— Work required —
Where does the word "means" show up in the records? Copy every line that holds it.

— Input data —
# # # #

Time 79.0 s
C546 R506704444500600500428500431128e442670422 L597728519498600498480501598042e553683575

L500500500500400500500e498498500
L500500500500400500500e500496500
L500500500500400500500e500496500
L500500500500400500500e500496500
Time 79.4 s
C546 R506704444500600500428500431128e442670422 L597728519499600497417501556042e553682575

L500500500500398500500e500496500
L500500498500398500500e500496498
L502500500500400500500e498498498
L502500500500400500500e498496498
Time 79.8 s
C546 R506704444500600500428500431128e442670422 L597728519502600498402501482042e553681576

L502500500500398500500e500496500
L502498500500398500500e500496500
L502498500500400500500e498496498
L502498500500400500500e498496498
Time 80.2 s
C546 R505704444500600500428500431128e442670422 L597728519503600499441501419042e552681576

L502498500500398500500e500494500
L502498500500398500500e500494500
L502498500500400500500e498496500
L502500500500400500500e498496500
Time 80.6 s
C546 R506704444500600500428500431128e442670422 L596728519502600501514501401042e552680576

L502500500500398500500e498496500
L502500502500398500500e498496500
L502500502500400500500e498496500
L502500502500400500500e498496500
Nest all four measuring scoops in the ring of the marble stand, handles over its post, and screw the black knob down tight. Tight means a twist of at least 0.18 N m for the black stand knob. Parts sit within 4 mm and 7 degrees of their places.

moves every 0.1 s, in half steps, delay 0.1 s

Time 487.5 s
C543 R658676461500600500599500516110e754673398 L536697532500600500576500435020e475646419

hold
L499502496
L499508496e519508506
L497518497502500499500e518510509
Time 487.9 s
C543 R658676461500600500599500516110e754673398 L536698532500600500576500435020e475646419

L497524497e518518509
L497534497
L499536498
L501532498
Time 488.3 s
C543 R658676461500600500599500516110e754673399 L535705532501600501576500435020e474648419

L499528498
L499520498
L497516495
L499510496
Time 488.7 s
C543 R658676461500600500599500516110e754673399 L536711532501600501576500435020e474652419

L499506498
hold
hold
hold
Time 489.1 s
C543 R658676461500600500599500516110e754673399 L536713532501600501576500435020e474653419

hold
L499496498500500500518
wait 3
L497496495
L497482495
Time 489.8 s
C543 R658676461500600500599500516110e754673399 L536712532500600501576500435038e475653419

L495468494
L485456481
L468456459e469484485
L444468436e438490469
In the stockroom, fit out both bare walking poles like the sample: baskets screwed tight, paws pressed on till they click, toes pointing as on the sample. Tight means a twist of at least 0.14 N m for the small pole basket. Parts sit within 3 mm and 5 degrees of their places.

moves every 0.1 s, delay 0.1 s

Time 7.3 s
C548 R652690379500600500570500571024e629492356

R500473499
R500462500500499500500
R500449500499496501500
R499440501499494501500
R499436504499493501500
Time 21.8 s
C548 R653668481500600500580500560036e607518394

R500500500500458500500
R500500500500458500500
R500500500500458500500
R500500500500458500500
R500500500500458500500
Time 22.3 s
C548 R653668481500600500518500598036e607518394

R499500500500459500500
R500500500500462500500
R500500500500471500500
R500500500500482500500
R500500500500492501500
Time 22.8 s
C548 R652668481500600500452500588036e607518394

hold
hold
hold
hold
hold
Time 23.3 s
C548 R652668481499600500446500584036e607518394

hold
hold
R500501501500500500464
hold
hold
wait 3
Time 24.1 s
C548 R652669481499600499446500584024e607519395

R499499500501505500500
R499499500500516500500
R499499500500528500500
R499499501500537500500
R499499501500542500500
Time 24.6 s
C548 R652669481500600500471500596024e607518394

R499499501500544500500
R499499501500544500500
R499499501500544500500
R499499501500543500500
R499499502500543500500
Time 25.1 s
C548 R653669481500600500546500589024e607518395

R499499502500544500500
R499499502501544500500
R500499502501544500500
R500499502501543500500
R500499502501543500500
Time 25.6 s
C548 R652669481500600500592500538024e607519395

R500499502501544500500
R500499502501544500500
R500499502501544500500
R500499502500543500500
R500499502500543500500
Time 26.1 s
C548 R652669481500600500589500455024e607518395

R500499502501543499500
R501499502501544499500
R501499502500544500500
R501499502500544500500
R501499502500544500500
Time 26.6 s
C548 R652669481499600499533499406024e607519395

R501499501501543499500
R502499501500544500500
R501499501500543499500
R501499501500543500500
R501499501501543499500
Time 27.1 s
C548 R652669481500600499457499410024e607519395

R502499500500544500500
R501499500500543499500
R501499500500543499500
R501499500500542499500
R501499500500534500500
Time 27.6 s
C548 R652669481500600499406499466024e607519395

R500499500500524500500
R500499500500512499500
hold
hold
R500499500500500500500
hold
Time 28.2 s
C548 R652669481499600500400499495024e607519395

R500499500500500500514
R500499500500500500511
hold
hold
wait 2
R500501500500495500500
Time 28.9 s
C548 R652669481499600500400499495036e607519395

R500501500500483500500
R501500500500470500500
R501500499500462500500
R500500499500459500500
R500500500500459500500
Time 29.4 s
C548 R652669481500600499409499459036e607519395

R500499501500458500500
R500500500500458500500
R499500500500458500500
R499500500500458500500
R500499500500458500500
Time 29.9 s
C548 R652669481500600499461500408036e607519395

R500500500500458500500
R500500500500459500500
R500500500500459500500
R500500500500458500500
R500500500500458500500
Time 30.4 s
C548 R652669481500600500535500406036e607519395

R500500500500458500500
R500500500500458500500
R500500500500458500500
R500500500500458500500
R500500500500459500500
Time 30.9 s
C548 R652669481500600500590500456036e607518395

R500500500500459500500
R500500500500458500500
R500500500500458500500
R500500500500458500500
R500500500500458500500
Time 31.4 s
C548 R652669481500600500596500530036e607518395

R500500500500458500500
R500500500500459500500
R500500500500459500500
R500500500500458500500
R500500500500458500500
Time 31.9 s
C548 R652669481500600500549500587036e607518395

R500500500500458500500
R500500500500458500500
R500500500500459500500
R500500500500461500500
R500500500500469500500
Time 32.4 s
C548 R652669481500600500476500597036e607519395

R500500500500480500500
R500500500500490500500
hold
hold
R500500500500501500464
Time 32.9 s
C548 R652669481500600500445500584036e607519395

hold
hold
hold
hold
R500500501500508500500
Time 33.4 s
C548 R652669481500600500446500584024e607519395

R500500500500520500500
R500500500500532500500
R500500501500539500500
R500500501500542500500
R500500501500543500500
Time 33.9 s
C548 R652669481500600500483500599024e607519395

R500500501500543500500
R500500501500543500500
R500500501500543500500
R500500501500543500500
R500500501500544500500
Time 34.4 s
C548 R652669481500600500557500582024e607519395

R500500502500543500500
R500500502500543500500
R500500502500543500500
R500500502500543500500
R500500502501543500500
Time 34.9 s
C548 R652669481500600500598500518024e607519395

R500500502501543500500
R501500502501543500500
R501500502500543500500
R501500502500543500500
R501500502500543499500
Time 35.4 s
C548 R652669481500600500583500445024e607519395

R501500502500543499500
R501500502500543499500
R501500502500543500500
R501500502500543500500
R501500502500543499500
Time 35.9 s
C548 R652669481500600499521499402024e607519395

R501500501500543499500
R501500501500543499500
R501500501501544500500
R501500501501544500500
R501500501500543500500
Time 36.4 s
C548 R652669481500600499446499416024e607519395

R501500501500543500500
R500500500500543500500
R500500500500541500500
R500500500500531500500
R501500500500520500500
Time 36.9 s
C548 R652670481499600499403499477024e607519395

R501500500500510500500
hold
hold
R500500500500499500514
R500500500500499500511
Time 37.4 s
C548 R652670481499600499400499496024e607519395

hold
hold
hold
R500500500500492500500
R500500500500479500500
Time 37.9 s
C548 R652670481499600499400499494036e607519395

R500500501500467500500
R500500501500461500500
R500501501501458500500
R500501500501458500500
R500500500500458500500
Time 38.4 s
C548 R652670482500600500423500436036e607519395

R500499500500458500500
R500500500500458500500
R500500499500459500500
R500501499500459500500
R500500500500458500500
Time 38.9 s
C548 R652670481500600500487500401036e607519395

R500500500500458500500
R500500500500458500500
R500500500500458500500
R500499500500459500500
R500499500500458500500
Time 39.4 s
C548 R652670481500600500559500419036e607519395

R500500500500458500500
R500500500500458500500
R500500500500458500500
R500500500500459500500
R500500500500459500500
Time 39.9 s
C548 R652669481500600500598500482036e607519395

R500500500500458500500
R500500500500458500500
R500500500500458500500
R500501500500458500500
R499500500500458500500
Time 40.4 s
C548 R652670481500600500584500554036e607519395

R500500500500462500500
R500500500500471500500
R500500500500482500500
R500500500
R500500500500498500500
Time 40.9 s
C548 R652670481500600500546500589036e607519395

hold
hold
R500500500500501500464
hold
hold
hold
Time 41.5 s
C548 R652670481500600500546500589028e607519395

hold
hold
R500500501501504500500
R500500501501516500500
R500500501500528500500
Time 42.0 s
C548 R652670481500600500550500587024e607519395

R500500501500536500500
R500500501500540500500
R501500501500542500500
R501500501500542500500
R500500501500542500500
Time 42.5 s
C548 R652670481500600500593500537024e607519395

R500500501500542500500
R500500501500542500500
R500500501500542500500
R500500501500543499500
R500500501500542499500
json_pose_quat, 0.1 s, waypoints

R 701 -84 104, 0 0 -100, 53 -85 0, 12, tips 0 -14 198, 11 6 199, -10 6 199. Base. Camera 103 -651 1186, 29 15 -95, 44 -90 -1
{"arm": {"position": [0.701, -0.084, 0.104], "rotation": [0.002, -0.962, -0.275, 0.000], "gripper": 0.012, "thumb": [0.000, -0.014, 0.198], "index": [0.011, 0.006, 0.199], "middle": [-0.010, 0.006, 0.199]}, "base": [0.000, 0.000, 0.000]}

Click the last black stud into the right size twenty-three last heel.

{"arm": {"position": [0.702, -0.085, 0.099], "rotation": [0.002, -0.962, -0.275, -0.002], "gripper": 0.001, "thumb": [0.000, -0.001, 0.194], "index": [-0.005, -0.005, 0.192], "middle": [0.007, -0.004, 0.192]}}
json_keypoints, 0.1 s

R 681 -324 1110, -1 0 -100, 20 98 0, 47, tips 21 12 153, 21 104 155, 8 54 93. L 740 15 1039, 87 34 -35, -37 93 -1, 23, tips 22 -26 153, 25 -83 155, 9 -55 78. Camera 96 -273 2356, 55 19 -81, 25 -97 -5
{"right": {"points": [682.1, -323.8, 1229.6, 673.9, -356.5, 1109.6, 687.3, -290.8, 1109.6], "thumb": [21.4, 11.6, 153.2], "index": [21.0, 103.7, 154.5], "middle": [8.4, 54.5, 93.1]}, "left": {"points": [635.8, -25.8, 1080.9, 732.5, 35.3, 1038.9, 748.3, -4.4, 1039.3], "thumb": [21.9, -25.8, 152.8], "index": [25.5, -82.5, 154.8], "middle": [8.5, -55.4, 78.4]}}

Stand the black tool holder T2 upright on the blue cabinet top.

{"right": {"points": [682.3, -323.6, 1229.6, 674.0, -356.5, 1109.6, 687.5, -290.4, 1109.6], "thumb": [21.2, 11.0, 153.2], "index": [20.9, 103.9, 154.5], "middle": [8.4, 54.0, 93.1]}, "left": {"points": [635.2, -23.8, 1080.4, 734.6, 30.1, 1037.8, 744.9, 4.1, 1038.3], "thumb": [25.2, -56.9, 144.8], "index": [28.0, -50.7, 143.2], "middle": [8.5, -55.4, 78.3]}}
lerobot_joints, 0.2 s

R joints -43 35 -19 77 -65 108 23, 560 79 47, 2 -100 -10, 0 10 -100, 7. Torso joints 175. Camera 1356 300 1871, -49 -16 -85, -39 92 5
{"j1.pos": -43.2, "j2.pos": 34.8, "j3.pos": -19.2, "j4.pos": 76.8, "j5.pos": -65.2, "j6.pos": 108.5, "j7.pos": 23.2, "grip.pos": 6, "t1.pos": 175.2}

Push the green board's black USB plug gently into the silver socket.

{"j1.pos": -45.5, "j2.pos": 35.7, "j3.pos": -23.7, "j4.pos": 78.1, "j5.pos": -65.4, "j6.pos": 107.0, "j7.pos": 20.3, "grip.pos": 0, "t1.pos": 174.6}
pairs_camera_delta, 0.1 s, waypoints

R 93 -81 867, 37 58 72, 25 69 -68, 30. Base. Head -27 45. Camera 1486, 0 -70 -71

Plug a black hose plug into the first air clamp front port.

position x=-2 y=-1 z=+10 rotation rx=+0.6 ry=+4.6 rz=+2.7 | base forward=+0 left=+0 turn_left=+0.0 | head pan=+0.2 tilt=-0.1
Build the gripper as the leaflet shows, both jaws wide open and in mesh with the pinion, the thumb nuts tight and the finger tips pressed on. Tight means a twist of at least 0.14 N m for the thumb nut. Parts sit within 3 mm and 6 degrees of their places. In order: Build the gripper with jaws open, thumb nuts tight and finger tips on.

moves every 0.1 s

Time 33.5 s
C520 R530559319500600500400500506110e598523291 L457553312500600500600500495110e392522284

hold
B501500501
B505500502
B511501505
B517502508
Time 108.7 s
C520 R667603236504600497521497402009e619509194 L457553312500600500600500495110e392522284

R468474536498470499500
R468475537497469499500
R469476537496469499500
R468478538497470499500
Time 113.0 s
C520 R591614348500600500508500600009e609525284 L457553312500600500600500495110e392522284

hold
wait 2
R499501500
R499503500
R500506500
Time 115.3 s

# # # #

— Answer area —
Nest all four measuring scoops in the ring of the marble stand, handles over its post, and screw the black knob down tight. Tight means a twist of at least 0.18 N m for the black stand knob. Parts sit within 4 mm and 7 degrees of their places.
In the stockroom, fit out both bare walking poles like the sample: baskets screwed tight, paws pressed on till they click, toes pointing as on the sample. Tight means a twist of at least 0.14 N m for the small pole basket. Parts sit within 3 mm and 5 degrees of their places.
Build the gripper as the leaflet shows, both jaws wide open and in mesh with the pinion, the thumb nuts tight and the finger tips pressed on. Tight means a twist of at least 0.14 N m for the thumb nut. Parts sit within 3 mm and 6 degrees of their places. In order: Build the gripper with jaws open, thumb nuts tight and finger tips on.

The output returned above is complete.